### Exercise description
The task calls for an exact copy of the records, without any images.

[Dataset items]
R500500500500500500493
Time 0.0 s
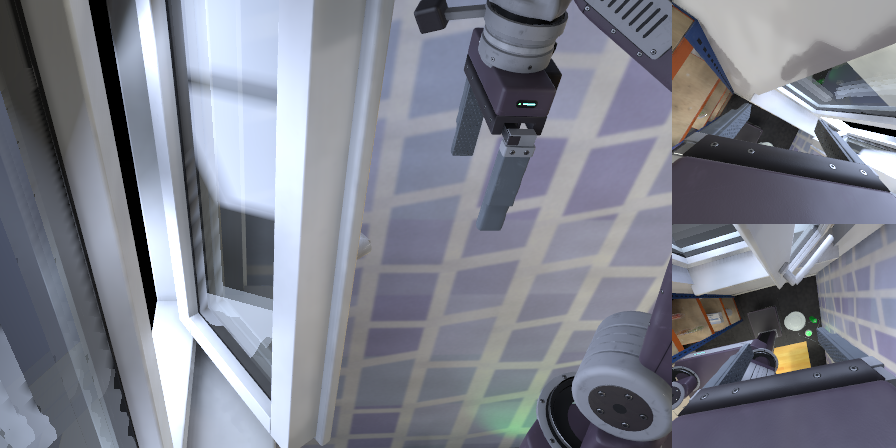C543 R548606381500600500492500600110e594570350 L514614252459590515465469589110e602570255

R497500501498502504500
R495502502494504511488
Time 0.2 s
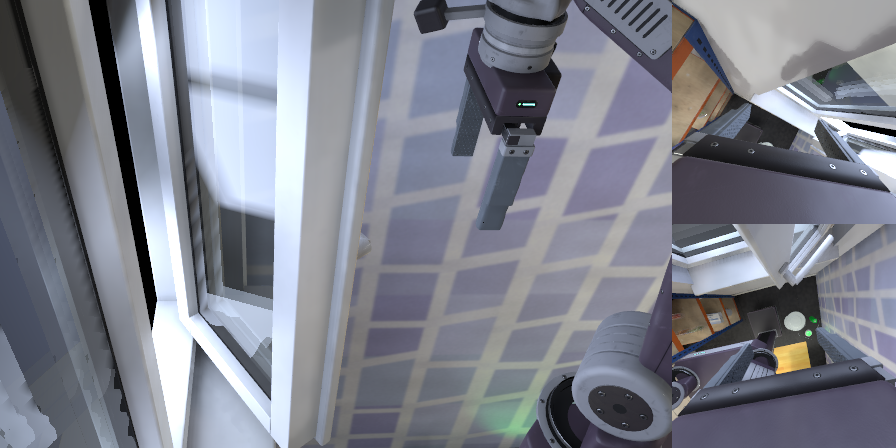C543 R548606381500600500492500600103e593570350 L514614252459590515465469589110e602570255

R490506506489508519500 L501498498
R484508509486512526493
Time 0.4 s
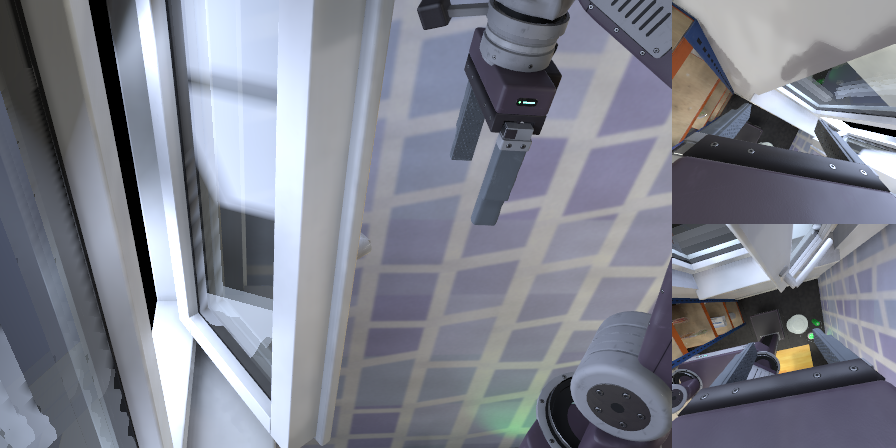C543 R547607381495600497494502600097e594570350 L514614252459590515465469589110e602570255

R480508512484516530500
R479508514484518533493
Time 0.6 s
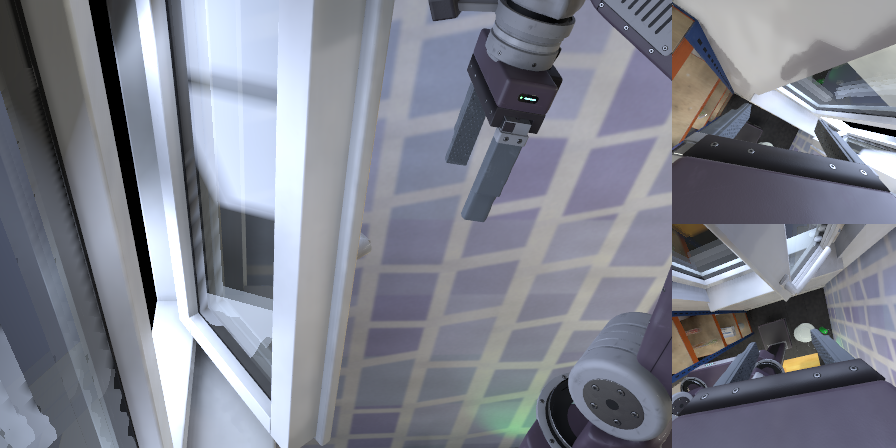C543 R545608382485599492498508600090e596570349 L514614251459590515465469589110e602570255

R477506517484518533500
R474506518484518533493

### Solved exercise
R500500500500500500493
Time 0.0 s
C543 R548606381500600500492500600110e594570350 L514614252459590515465469589110e602570255

R497500501498502504500
R495502502494504511488
Time 0.2 s
C543 R548606381500600500492500600103e593570350 L514614252459590515465469589110e602570255

R490506506489508519500 L501498498
R484508509486512526493
Time 0.4 s
C543 R547607381495600497494502600097e594570350 L514614252459590515465469589110e602570255

R480508512484516530500
R479508514484518533493
Time 0.6 s
C543 R545608382485599492498508600090e596570349 L514614251459590515465469589110e602570255

R477506517484518533500
R474506518484518533493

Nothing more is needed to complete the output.